Ashfaq Yusufzai has the story:

While the Taliban’s military activities continue to plague Pakistan’s northern Federally Administered Tribal Areas (FATA), the incessant violence has been a blessing in disguise for one creature: the falcon.

Declared endangered by the [International Union for Conservation of Nature], this bird of prey suffered for years at the hands of poachers and hunters, whose unfettered access to FATA and the adjacent Khyber Pakhtunkhwa (KP) province guaranteed the birds a short life span in the wild, with most destined to be trapped, killed or sold.

But “continued militancy has kept the poachers (and hunters) away,” Khalid Shah, an official at the KP Wildlife Department, told IPS, adding that the survival rate of falcons and some other migratory birds has “increased tremendously”. In 2005 only 2,000 falcons lived in these northern territories, but by 2008 wildlife officials had recorded an increase of up to 8,000 birds.

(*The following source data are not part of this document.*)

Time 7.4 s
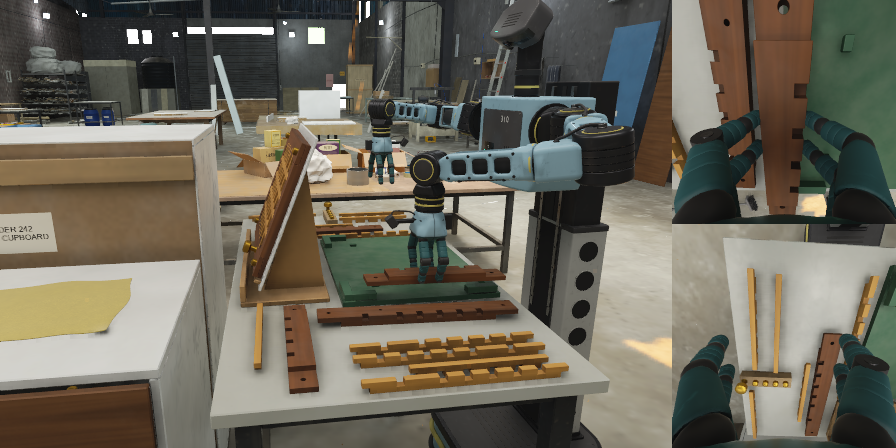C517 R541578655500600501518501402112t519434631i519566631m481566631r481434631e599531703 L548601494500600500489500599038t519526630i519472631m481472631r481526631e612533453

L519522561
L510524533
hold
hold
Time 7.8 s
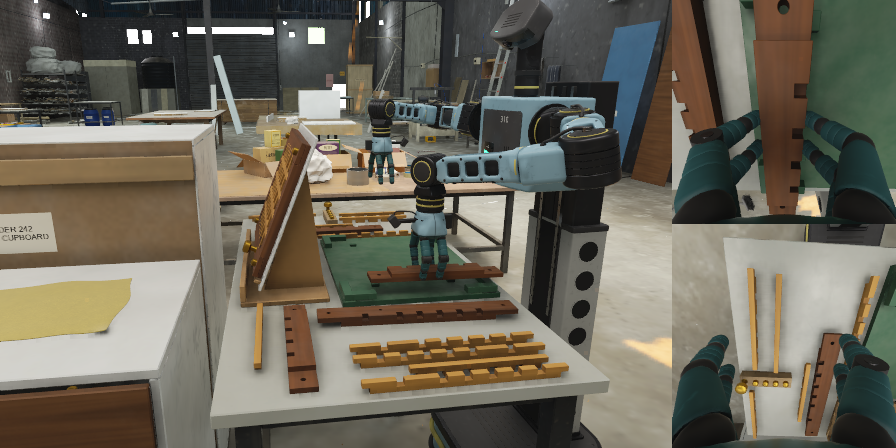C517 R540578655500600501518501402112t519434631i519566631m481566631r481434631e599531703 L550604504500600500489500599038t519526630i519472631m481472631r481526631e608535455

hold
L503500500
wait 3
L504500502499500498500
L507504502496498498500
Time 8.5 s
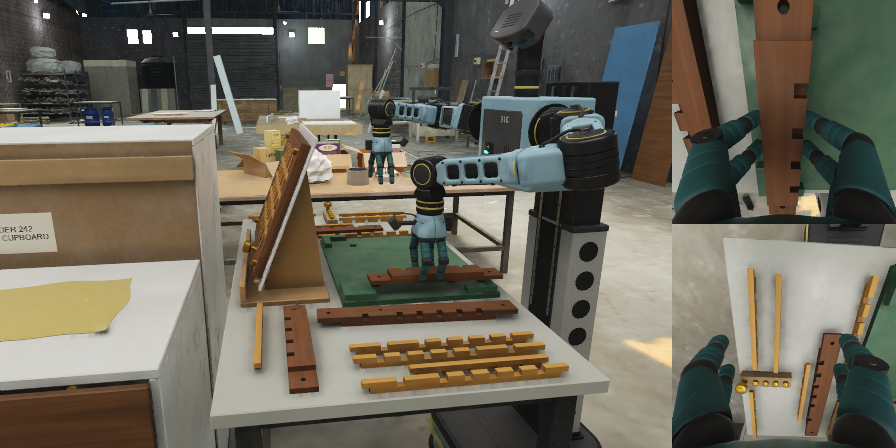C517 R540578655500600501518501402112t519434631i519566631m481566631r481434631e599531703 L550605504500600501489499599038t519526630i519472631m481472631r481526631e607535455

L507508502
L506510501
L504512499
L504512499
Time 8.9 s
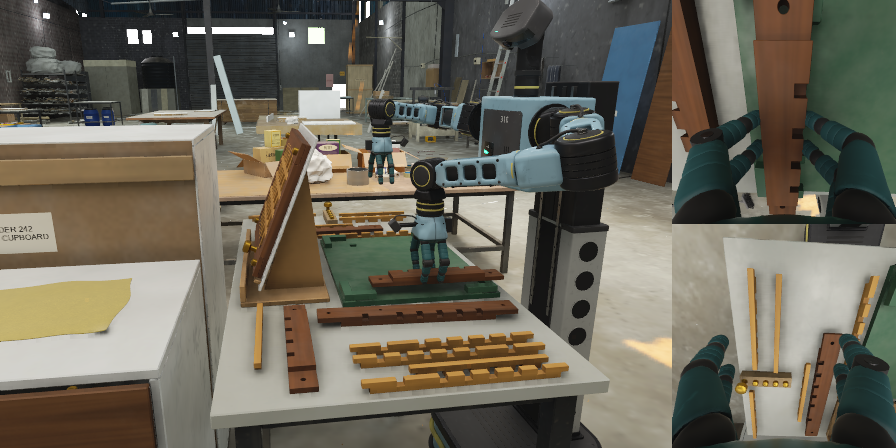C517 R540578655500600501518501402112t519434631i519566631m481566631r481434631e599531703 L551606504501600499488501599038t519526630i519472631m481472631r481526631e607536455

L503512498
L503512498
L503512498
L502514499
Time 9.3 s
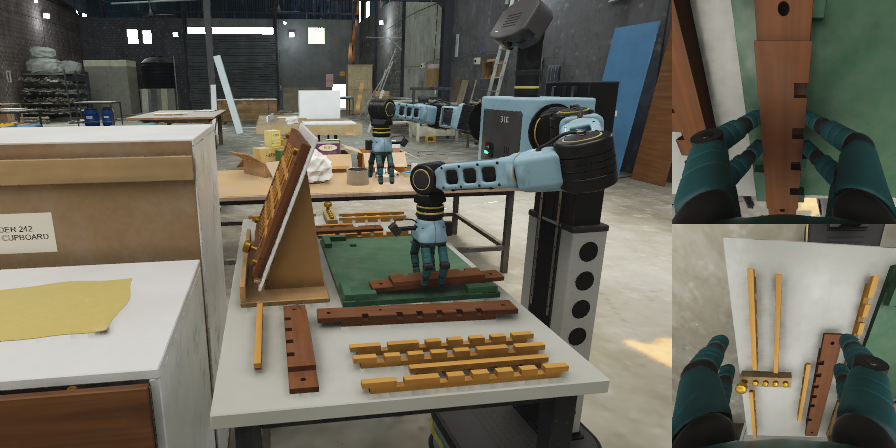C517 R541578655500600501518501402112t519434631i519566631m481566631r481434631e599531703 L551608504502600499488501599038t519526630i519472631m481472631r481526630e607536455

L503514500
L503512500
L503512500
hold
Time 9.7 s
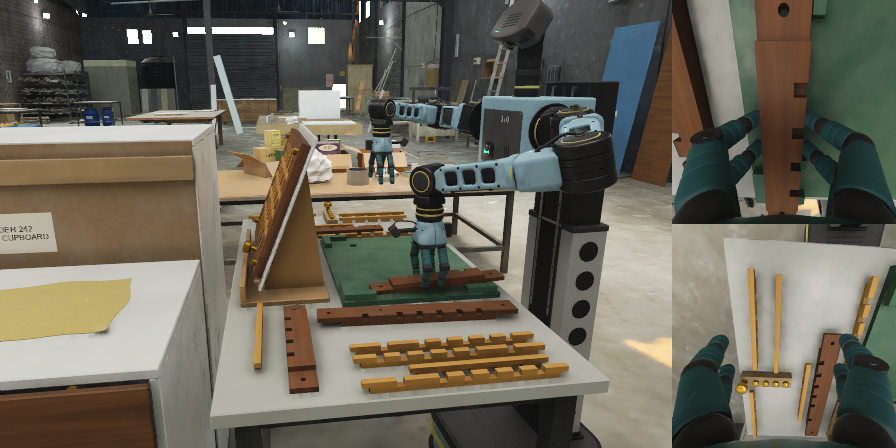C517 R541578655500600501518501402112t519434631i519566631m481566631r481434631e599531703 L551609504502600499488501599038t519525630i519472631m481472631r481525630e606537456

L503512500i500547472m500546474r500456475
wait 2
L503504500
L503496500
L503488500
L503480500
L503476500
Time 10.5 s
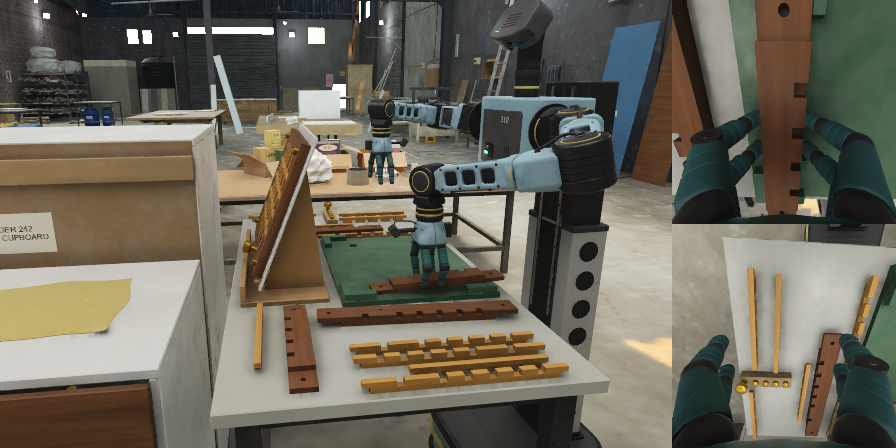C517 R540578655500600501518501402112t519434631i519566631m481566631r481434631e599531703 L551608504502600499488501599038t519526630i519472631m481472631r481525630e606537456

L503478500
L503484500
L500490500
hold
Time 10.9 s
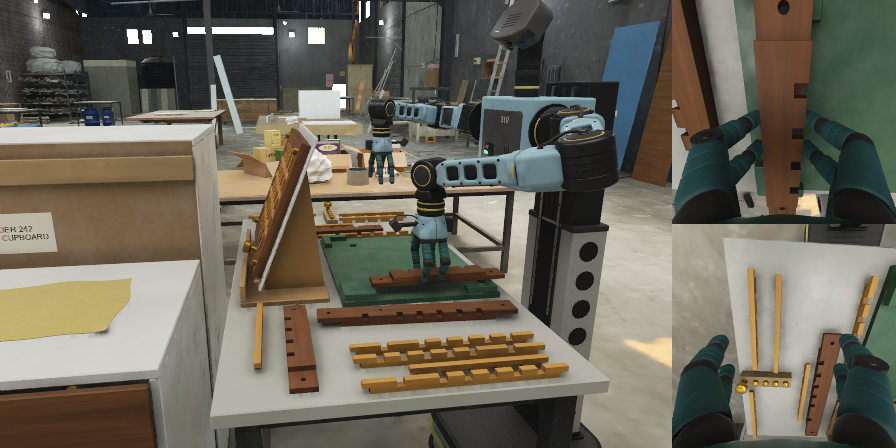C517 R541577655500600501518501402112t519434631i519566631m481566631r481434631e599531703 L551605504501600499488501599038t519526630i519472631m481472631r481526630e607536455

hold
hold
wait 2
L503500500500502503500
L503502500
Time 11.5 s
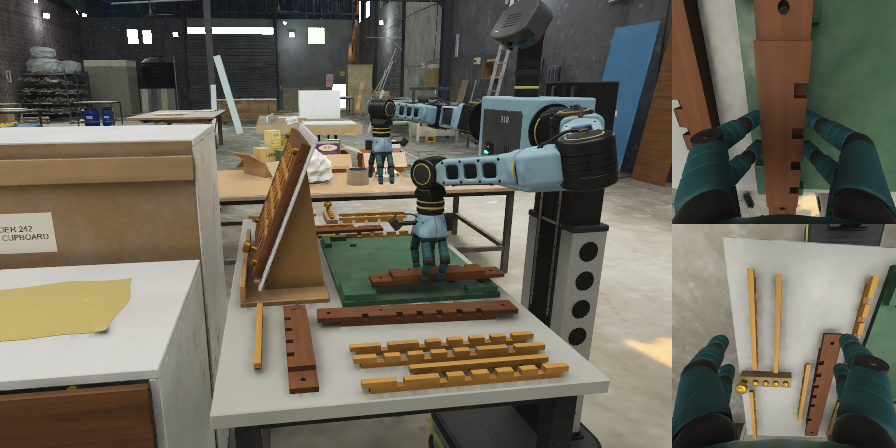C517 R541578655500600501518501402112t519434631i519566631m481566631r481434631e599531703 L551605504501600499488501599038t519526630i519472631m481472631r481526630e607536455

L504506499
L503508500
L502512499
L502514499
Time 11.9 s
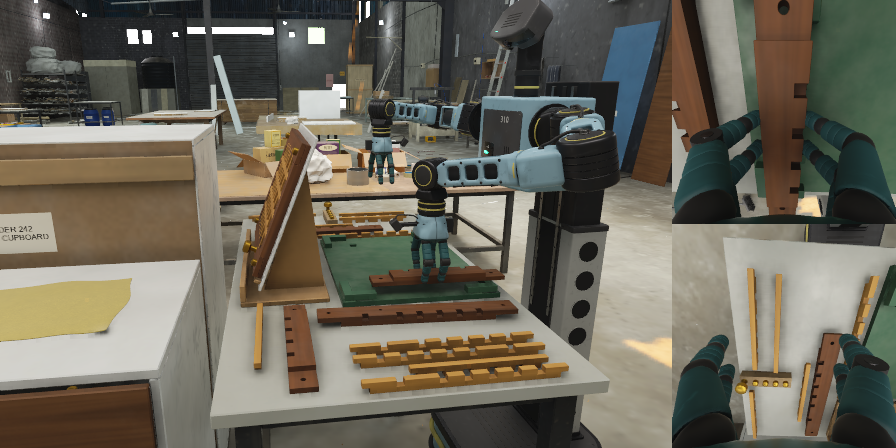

Experts trace this population growth to the beginning of the insurgency here, which began after the 2001 U.S.-led invasion of Afghanistan toppled the government in Kabul and sent scores of Taliban and Al Qaeda members across the border into Pakistan’s sprawling mountainous terrain. Being the U.S. ‘s ally in the so-called “war on terror”, the Pakistan army has engaged in a military offensive to root out the insurgents…Under fire from both sides, civilian residents say militancy has made daily activities – among them hunting and poaching — impossible.

On a related note, after the Taliban’s rise to power in Afghanistan, the regime made it illegal to own birds in cages. Also, a study conducted by scientists from the New England Aquarium determined that whales greatly benefited from the September 11 Al Qaeda attack on New York’s Twin Towers. But Islamist violence is probably not a net positive for local wildlife; during the Taliban’s takeover of Afghanistan in the ’90s, they ransacked the Kabul zoo, slaughtered animals, maimed a bear, threw a grenade at a lion, and left the other creatures to starve to death.

Accidental falcon conservation aside, the Taliban’s treatment of animals often mirrors their treatment of women.